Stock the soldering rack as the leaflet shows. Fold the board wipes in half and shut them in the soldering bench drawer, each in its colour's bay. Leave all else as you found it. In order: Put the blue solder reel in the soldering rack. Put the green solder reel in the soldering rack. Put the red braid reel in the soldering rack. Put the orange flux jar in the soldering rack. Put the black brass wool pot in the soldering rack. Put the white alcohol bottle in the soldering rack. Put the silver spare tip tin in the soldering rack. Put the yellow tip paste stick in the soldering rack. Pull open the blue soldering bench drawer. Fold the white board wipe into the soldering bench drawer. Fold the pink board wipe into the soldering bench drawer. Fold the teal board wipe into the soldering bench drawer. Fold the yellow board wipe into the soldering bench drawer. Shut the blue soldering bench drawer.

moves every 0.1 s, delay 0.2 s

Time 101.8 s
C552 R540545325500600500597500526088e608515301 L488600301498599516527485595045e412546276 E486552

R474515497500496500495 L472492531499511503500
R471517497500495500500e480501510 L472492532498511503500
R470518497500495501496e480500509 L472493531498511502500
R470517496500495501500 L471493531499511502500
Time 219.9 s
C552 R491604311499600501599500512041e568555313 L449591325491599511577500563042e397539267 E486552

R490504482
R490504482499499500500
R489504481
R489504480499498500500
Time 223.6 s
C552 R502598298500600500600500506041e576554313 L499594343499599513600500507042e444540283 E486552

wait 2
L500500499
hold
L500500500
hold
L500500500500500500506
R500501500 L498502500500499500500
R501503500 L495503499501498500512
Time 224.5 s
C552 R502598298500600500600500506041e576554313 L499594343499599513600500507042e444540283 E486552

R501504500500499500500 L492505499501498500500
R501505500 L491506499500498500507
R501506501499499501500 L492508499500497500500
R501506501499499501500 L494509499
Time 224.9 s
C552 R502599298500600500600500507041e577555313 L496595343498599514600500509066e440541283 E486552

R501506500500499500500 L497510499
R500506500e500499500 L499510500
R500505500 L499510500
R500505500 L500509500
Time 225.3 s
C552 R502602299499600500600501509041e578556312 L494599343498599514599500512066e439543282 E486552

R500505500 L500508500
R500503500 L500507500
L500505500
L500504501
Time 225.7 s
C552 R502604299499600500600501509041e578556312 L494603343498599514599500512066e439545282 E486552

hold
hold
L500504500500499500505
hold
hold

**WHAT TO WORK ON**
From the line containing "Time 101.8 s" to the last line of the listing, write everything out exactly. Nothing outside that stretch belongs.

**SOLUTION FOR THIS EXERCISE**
Time 101.8 s
C552 R540545325500600500597500526088e608515301 L488600301498599516527485595045e412546276 E486552

R474515497500496500495 L472492531499511503500
R471517497500495500500e480501510 L472492532498511503500
R470518497500495501496e480500509 L472493531498511502500
R470517496500495501500 L471493531499511502500
Time 219.9 s
C552 R491604311499600501599500512041e568555313 L449591325491599511577500563042e397539267 E486552

R490504482
R490504482499499500500
R489504481
R489504480499498500500
Time 223.6 s
C552 R502598298500600500600500506041e576554313 L499594343499599513600500507042e444540283 E486552

wait 2
L500500499
hold
L500500500
hold
L500500500500500500506
R500501500 L498502500500499500500
R501503500 L495503499501498500512
Time 224.5 s
C552 R502598298500600500600500506041e576554313 L499594343499599513600500507042e444540283 E486552

R501504500500499500500 L492505499501498500500
R501505500 L491506499500498500507
R501506501499499501500 L492508499500497500500
R501506501499499501500 L494509499
Time 224.9 s
C552 R502599298500600500600500507041e577555313 L496595343498599514600500509066e440541283 E486552

R501506500500499500500 L497510499
R500506500e500499500 L499510500
R500505500 L499510500
R500505500 L500509500
Time 225.3 s
C552 R502602299499600500600501509041e578556312 L494599343498599514599500512066e439543282 E486552

R500505500 L500508500
R500503500 L500507500
L500505500
L500504501
Time 225.7 s
C552 R502604299499600500600501509041e578556312 L494603343498599514599500512066e439545282 E486552

hold
hold
L500504500500499500505
hold
hold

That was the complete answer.